For a while, nothing else happens.

He doesn’t know what to say but, then again, neither do I.

“So,” he says, flicking his cigarette into the back alley, “I should probably get back in there.”

“Yeah,” I respond, “I should probably make sure Mike and the waiter haven’t gone to blows.”

“Mike?” he asks.

“He’s a friend,” I tell him. “I never mentioned him?”

“No,” he says distantly.

There’s some more awkward silence; as if we didn’t have enough of that in our recent relationship.

“Well, I should—”

“Yeah, me too.”

He opens the door and holds it for me.

“Thanks,” I say. “By the way…”

“Yeah?”

“Seriously, the food tonight was excellent.”

“Thanks,” he says. “I do my best.”

“Yeah, well…”

I don’t finish the sentence. I just walk away.

When I find Mike, he’s standing at the door, making faces every time our waiter turns his direction. For such a good friend and genuine guy, Mike is kind of an idiot sometimes.

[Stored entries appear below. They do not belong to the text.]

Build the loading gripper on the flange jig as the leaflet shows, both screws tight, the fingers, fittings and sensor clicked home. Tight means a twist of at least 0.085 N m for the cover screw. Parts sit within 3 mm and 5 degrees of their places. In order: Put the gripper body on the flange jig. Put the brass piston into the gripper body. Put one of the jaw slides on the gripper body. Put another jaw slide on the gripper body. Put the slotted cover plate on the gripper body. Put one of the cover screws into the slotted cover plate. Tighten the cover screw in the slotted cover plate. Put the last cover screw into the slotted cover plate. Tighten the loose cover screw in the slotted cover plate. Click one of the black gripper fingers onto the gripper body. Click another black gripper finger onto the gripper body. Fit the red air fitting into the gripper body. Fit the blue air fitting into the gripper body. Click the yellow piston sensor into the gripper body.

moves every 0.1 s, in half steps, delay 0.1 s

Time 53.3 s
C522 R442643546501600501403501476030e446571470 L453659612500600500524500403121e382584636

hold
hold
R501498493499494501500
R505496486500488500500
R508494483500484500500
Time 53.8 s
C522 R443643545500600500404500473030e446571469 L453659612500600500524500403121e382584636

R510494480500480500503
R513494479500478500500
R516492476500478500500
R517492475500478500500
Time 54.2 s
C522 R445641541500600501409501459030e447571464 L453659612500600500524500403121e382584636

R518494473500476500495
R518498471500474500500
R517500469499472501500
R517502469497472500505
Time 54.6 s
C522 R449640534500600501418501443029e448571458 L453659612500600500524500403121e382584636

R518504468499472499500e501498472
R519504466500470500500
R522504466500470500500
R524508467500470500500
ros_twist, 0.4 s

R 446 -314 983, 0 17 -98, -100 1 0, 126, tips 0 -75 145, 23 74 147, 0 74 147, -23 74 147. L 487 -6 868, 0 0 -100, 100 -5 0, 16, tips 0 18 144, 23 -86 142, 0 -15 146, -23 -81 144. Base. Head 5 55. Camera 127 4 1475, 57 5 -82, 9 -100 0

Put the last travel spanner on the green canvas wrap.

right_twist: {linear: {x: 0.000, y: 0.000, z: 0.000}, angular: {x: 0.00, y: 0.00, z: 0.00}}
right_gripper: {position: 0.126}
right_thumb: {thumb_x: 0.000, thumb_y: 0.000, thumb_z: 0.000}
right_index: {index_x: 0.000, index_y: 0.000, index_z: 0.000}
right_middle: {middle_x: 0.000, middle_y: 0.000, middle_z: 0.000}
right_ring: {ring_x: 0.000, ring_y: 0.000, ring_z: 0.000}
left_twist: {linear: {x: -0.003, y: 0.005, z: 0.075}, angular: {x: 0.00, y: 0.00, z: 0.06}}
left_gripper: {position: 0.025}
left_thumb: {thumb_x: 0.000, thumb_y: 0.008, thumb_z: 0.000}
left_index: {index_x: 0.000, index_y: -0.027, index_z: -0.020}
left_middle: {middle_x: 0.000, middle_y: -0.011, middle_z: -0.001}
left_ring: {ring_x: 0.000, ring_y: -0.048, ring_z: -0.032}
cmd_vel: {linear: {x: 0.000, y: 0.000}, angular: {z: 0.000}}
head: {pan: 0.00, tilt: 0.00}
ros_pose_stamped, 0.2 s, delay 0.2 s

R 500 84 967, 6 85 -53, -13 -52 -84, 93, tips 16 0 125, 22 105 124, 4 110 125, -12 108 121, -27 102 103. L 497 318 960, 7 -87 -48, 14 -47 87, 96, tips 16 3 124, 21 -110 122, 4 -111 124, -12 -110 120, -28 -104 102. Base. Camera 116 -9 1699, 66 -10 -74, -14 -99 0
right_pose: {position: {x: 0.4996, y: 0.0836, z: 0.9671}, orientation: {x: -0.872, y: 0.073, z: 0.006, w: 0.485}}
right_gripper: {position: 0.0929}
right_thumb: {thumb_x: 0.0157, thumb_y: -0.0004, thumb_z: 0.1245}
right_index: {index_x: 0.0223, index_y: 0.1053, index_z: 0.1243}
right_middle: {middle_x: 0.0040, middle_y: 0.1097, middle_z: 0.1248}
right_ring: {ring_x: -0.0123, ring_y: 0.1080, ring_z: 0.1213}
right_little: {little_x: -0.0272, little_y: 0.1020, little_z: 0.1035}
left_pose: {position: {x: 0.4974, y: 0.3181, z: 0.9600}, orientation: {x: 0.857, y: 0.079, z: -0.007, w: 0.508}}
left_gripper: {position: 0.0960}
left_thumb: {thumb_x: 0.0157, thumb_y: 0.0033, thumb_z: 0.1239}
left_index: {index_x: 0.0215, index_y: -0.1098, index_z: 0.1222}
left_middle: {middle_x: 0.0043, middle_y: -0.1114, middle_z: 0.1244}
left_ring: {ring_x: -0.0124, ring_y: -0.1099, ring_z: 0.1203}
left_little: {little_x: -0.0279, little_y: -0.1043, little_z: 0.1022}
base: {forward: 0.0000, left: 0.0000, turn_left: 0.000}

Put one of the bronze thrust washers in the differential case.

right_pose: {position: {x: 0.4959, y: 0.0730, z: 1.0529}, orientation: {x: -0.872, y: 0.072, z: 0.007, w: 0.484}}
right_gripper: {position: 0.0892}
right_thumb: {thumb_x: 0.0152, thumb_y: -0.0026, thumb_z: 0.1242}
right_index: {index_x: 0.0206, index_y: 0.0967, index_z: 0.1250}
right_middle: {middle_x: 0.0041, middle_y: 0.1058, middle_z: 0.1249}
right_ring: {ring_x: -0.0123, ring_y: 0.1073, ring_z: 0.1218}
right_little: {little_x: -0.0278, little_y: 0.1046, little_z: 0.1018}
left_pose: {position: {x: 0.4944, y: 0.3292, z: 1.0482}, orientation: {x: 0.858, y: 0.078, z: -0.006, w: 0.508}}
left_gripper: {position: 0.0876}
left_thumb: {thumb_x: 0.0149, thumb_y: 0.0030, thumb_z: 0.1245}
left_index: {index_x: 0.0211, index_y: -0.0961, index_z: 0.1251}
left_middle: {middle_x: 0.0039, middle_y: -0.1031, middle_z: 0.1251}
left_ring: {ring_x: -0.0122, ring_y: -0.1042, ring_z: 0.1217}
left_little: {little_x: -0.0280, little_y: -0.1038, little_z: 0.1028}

“Ready to go?” he asks as I approach.

“Yep,” I answer.

I debate whether to tell him about Dane, but decide against it. That sick, tingling sensation I had permeating my body last night is back and this time, I can’t just blame it on the alcohol.

Chapter Ten

That Sinking Feeling

Dane

So, it’s been a couple of weeks since Leila found out what I really do. Our conversation behind the restaurant was innocuous enough, but it was the last real conversation that we’ve had.